Set against its neighbors, this tract scores below the Pinellas County average of 4.8 and below the Florida statewide average of 4.9. Within its own county it reads on the safer side for landlords.
Princeton's Eviction Lab logged 267 eviction filings here over 18 tracked years, with about 5.9% of renter households facing a filing in a typical year. Filings peaked at 36.7% of renter households in 2006.
The tract is predominantly White and ranks around the 55th percentile nationally on the CDC Social Vulnerability Index, a measure of how exposed residents are to housing and economic shocks. That is a middle-of-the-pack reading for social vulnerability.
For a landlord, conditions here are middle-of-the-road. Standard screening and prompt, documented notices usually keep cases short.
Frequently asked
About tract 12103025106
Q1
What is the eviction-risk score for census tract 12103025106?
Census tract 12103025106 in the Seminole Groves neighborhood scores 3.7/10 (Lower tier). The Eviction Risk Score blends state law, county filing rates, parent-city politics, and tract-specific rent-to-income ratios + poverty signals.
Q2
What is the average rent in tract 12103025106?
Median gross rent is $1,998/month (ACS 5-year 2023, table B25064). 25% of renter households are cost-burdened.
Q3
What is the poverty rate in tract 12103025106?

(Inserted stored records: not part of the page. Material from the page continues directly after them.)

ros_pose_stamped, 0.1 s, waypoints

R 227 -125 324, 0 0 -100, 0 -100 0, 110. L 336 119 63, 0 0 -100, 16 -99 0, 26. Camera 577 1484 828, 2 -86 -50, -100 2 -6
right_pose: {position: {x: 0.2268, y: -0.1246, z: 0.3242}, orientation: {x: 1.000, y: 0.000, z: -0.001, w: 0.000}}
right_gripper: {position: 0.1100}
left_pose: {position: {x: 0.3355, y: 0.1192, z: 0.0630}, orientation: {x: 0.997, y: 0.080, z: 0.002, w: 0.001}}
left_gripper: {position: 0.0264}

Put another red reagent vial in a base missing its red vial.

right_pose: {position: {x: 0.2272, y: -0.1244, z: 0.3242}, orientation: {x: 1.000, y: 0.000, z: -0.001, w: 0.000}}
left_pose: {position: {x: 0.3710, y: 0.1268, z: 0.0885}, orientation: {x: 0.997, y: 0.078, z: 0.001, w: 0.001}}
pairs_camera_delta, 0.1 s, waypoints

11.4% of residents in tract 12103025106 live below the federal poverty line (ACS B17001, 2023). Population: 2,537.
Q4
How socially vulnerable is tract 12103025106?

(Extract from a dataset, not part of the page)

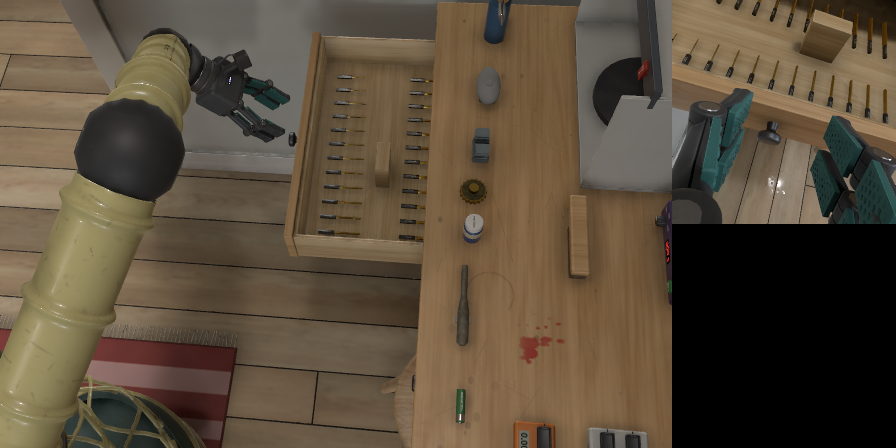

CDC Social Vulnerability Index ranks this tract in the 55th percentile nationally. Sub-themes: socioeconomic 33th, household 44th, minority 17th, housing 93th.
Q5
Is tract 12103025106 considered part of Seminole Groves?
Yes. Per Census Bureau 2020 Block Assignment Files, the plurality of blocks in tract 12103025106 fall within Seminole Groves (neighborhood centroid within 1.2 miles, OSM data).
Q6
How many evictions are filed each year in tract 12103025106?
Princeton Eviction Lab recorded 267 eviction filings across 18 validated years in tract 12103025106 (2000-2018). The average annual filing rate is 5.92% of renter households, peaking at 36.7% in 2006. Source: Eviction Lab tract-validated 2024 release.
Q7
Did eviction filings in tract 12103025106 drop during COVID?
Pandemic-era filings ran 1.41× the pre-COVID monthly baseline. Filings ran above pre-pandemic norms. Tracked by the Eviction Lab Eviction Tracking System (Tacoma, WA), 2020-2021.
Q8
How does tract 12103025106 compare to Seminole overall?
Tract 12103025106 scores 3.7/10, higher than the parent city of Seminole at 2.2/10. City-scale signals (state law, local rent controls, court bias) are inherited from Seminole; what makes this tract different are its tract-specific economic stress and supply-constraint sub-scores.